その時、森の暗がりからテラとルナが駆け寄ってきた。二人に気づいて付いてきたようだ。
「テラ、ルナ!ちょうど良かった」
悠真が声をかけると、テラは「ミュウ!」と元気に鳴き、ルナーホップの方へ向かった。カーバンクルの赤い額の宝石が柔らかく光り、不思議と親のルナーホップはテラに警戒心を示さなかった。
ルナも静かに近づき、子供のルナーホップの周りをゆっくりと歩き始めた。黒猫の黄金の瞳が月明かりに反射して光っている。子ルナーホップは好奇心からか、ルナの後をついていった。

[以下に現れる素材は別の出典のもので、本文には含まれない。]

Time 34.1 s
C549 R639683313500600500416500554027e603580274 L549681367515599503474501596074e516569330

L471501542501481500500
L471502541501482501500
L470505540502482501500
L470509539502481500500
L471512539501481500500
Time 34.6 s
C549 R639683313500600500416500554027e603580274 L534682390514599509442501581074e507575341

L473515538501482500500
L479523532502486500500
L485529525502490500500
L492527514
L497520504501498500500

「この子たち、意思の疎通ができているみたいですね……」
ミリアムは驚きの声を上げた。リーフィアは静かに微笑んだ。
「動物同士には、私たちが理解できない言葉があるのかもしれませんね」
テラとルナに導かれて、ルナーホップ親子は少しずつ森を出て、牧場へと向かい始めた。三人はそっと後をついていく。
――――――
牧場に戻ると、他の動物たちがルナーホップ親子を好奇心いっぱいの目で見ていた。アクアとフレアは少し距離を置いてじっと見つめ、ウィンドは翼を広げず、できるだけ威圧感を与えないようにしている。

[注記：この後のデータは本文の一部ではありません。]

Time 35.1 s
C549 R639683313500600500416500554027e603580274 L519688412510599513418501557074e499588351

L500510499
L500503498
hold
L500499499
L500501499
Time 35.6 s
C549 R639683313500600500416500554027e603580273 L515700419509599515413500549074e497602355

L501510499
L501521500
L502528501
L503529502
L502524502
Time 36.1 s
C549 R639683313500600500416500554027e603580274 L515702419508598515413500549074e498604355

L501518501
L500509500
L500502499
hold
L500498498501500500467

「みんな、この子たちは当分の間、ここで過ごすことになるかもしれない。仲良くしてやってくれ」
悠真が動物たちに語りかけると、彼らは理解したかのように静かに頷いた。
リーフィアは納屋の隅に柔らかい干し草で小さな寝床を作った。
「ここなら安心して休めますよ」
彼女が言うと、ルナーホップは慎重に寝床を確かめ、満足したように子供を呼び寄せた。子ルナーホップは小さく跳ねながら親の元へ行き、二匹は丸くなって休み始めた。
「可愛いですね……」
ミリアムは目を輝かせながら見つめていた。悠真も心地よい気持ちで頷いた。
ふと彼は、リーフィアが少し寂しそうな表情をしていることに気づいた。
「どうしたんだ?」
「いえ……ただ、ルナーホップの親子を見ていて、私の村のことを思い出してしまって……」
リーフィアの目には、少し潤みが浮かんでいた。
「月影の民の村では、自然の生き物を守ることが大切な使命だったんです。でも私は……村を守れなくて……」
悠真はそっとリーフィアの肩に手を置いた。
「リーフィア、君は一人で全てを背負う必要はないんだ。俺たちがいる。それに、今、目の前でルナーホップ親子を守れているだろう?それは立派な『守護者』の役目を果たしているってことじゃないか」
ミリアムも優しく頷いた。
「そうですよ、リーフィアさん。あなたのおかげで、このルナーホップ親子は安全な場所を見つけられたんです」
リーフィアの表情が明るくなり、彼女は二人に微笑みかけた。
「ありがとうございます……本当に、この牧場に来ることができて良かったです」
三人が談笑していると、テラが「ミュウ!」と鳴きながら、納屋の外を指さした。
外に出てみると、牧場全体が月の光に照らされ、幻想的な光景が広がっていた。ルナーホップ親子の体の模様と同じような星座のような模様が、一瞬、大地に浮かび上がったように見えた。
「あれは……?」
ミリアムが驚いて指さす。
「ルナーホップの祝福……」
リーフィアが静かに答えた。
「月影の民の言い伝えでは、ルナーホップが感謝の気持ちを表すとき、大地に星の模様を描くと言われています」
悠真は息を呑んだ。
「つまり、俺たちに感謝してくれているってことか」
リーフィアは頷いた。徐々に地面の模様は薄れていったが、三人の心には鮮明に残っていた。
「素敵な夜になりましたね」
ミリアムが満足げに言うと、リーフィアも悠真も頷いた。
納屋の中では、ルナーホップ親子が安心した様子で眠っており、テラとルナがそばで見守っていた。牧場の他の動物たちも、それぞれの場所で寛いでいる。
月明かりの下、牧場は穏やかな夜を迎えていた。白石牧場は新たな仲間を迎え入れ、また一つ思い出を増やしたのだった。